Rumors that Acorda was considering a sale drove company stock up about 12 percent on Friday, Jan. 5, to hit $23.55.
Rumors that Acorda Therapeutics was considering a sale drove company stock up about 12 percent on Friday, Jan. 5, to hit $23.55. The Wall Street Journal reported that Acorda had brought in advisers to assist in exploring an auction.
The company has been struggling recently. On Nov. 15, 2017, the company reported it had halted enrollment in its Phase III clinical trial of tozadenant for Parkinson’s disease because of several patient deaths. A few days later it announced it was discontinuing clinical development of the drug altogether.
In both the Phase IIb study and the Phase III study, about 890 patients received tozadenant and 234 received placebo. There were five deaths out of seven patients with sepsis, all in the tozadenant group. Agranulocytosis is an absence of white blood cells, which are key immune cells. Four of the cases of sepsis were related to agranulocytosis, two had no white blood cell counts at the time of the event and one patient had a high white blood cell count.

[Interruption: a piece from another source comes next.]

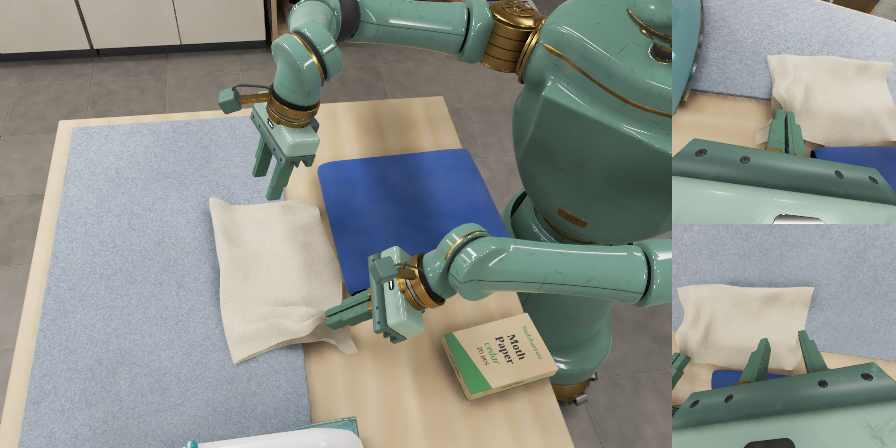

This became a major problem for the company. Its primary source of revenue is Ampyra, which faces patent expiration this summer, depending on how the courts decide on a patent case. In March, a district court judge invalidated four out of five patents that cover Ampyra. Ampyra is prescribed to patients with multiple sclerosis (MS) to improve walking ability. The company has been unsuccessful in getting the drug approved for other indications. The single remaining patent expires in the middle of 2018.
John Carroll, with Endpoints News, writes, “The initial plan was to hustle the levodopa drug CVT-301 and positive Phase III data to regulators, looking for an approval that would allow for the seamless switch to a new lead therapy. But that path was temporarily blocked by regulators who kicked back the application, asking for Acorda to fill in some blanks. Now Cohen and the team, who strongly resisted a push to the sales block last year, may see a sale and a handoff as the best new strategy for 2018.”

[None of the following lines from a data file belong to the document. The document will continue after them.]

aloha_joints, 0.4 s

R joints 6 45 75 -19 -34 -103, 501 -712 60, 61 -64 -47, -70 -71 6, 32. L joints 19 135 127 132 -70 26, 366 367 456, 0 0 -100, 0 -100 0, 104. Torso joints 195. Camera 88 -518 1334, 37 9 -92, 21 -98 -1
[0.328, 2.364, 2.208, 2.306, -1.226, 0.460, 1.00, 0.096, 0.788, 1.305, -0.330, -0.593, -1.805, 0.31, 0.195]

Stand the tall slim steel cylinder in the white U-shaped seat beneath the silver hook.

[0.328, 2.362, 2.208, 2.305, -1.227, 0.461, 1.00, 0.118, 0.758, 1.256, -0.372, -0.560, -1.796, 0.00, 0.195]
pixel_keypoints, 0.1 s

On Dec. 7, 2017, the company resubmitted a New Drug Application (NDA) for Inbrija to the U.S. Food and Drug Administration (FDA) for symptoms of OFF periods in Parkinson’s patients taking a carbidopa/levodopa regimen. The resubmission dealt with two problems raised in a previous rejection.
Today, the company released information at the J.P. Morgan Healthcare Conference regarding 2017 Ampyra sales and provided financial guidance for 2018. In the fourth quarter, Ampyra had net sales of $166 million, totaling net sales of $542 million for the year. Its cash and cash equivalents at the end of the year were $300 million. The company’s expected sales of Ampyra for 2018 are $330 to $350 million. And the company expects combined 2018 research-and-development and SG&A non-GAAP operating expenses of $270 to $290 million, which if the math is correct, will have the company remain solvent, if not dramatically profitable. It projects a cash balance by the end of 2018 to be $300 million.

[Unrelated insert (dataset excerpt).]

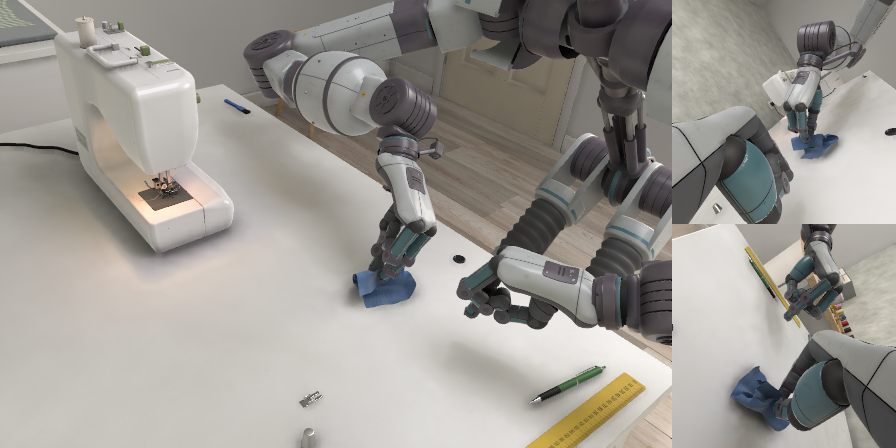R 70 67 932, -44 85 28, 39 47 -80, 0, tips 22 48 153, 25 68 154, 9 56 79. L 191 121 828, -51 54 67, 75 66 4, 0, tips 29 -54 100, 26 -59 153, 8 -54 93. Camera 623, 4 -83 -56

“In response to the challenges we faced in 2017, we streamlined Acorda to focus on our most important and valuable initiatives,” Ron Cohen, Acorda’s president and chief executive officer, said in a statement. “Based on the Company’s proven track record of commercial success in the specialty neurology space, an NDA submitted for a major product and a continued commitment to fiscal responsibility, 2018 will be a transformative year for Acorda.”
Cohen went on to say, “We are preparing for potential approval and launch of Inbrija, our investigational inhaled levodopa treatment for symptoms of OFF periods in people with Parkinson’s disease taking carbidopa/levodopa. We look forward to working with the FDA during the NDA review process, and to bringing this new treatment option to the PD community to help address an important unmet need. Based on our continued market research we have increased our projection for Inbrija’s U.S. market opportunity to greater than $800 million.”